From our graph we can clearly see increased areas of kill activity going down the 3 lanes (top, mid, bot) especially the mid lane, as well as within the river (diagonally top left to bottom right) for both kills made by teams starting on the blue side and red side. Clear hexagons indicate no kills were recorded there, and from a image of the map one can see that it is because of terrain occupying that area. League map We also see the highest gradient hexagon for blue side kills within the Baron pit, a semi-circle within which a neutral boss can be fought, the killer of which receives a big gold boost and temporary buff to all their teammates. Knowing that these areas have a high kill amount, players should be wary when in these areas especially if they are playing on the red side. It seems that the red side has a unique disadvantage given that the walls of the objective only face them. Further investigating this disparity between sides we decided to run a binomial test against the win-rates given side across all competitive games. Players should be wary of this statistical difference in sides, but as the sides are decided randomly they cannot do anything about it.

## 
##  Exact binomial test
## 
## data:  wins
## number of successes = 4146, number of trials = 7620, p-value =
## 1.452e-14
## alternative hypothesis: true probability of success is not equal to 0.5
## 95 percent confidence interval:
##  0.5328311 0.5553241
## sample estimates:
## probability of success 
##              0.5440945

With a p-value of close to 0, we reject the null that the side one team gets is independent from their outcome, noting therefore there is some relationship between side and winning. We see from our code that those teams that are on the blue side had a 54.40945% win rate, thus our previous investigation into the map shape and kill locations may have played a role in deciding the outcome of games given that the difference in sides is statistically significant.

Conclusion

Through our research questions and investigation into this League of Legends dataset we hope to have provided insights into the nature of League of Legend’s competitive scene and the ways in which games are won and lost.
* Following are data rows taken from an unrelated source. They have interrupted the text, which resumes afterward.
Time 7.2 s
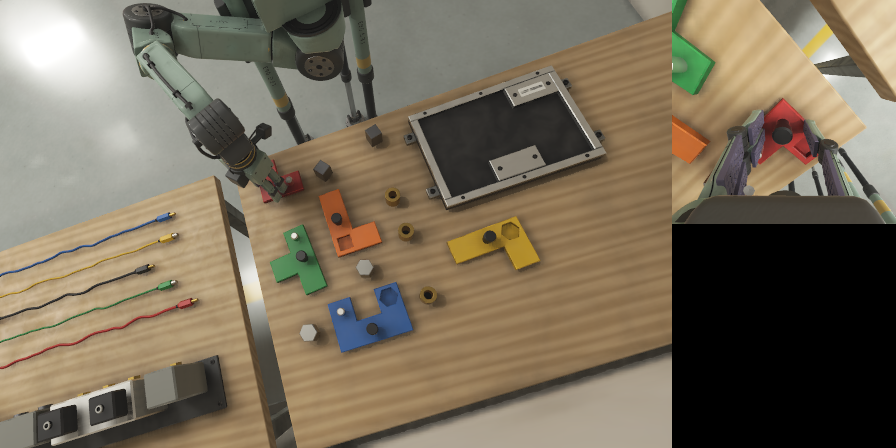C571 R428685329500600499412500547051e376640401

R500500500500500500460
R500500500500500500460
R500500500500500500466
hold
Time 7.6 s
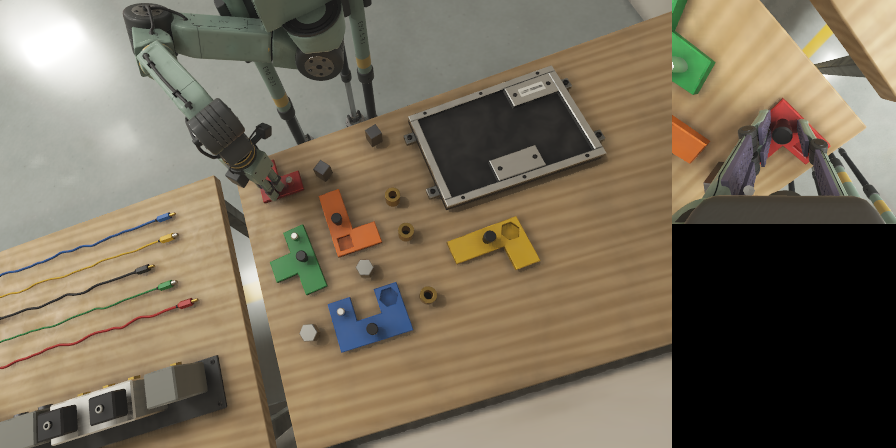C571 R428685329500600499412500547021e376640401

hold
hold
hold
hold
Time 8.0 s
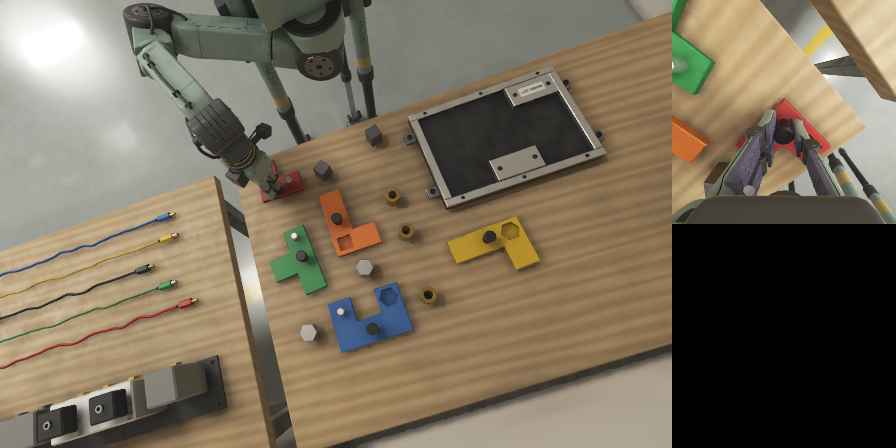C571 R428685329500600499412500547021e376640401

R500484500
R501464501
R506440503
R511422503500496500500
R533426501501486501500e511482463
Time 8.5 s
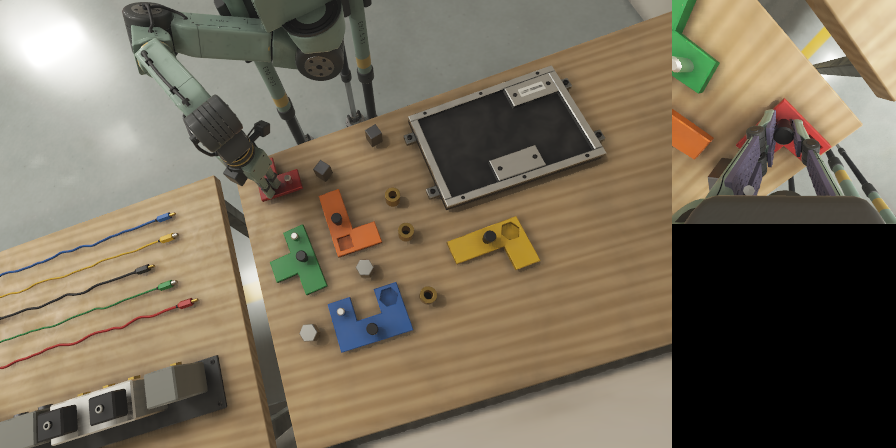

We noted the dominance of SKT, as other teams were trying to catch up to and try to improve their skills while SKT had over 90 games won since 2015. We also saw that each year there is a variety of top 5 teams that get the most teams while 1 or 2 teams stay consistently in the top 5. Furthermore, we concluded a greater trend about this game that each year teams are improving to win more and more games as the game gets more competitive because the amount of games that teams win increases. We can also conclude that there are more games being held in League of Legends probably because the popularity is growing year by year. Moreover, we made the inference that the most popular champion are the strongest champions as they are picked the most often. It is rare to see champions being the most popular in consecutive years, which suggests that the game developers change the champions’ stats (abilities, powers) when they get too strong as they do not want a couple champions to dominate the game. We can infer that game developers like to increase the power of weaker champion and decrease the power of stronger champions to add variety to the game. We also noted that between regions the most popular champions differed, indicating that different leagues have different competitive scenes and strategies to win. Additionally we found that most games last between 20 minutes and 60 minutes, with few outliers of games lasting beyond 60 minutes in EULCS, LCK, LJL, LMS, NALCS, TCL and at the Worlds Championship. Finally, newcomers to League of Legends will find of particular interest after the choices made within the competitive scene for champion picks the inherent benefit of playing on the blue side vs. red. We hope that those interested in the competitive scene itself will find the insights into popular teams and their performances across the years potentially useful in correlation to their favorite players and how such player‘s may or may not have contributed to their favorite team’s success over time, and we hope our insights will be beneficial and informative to all who view them.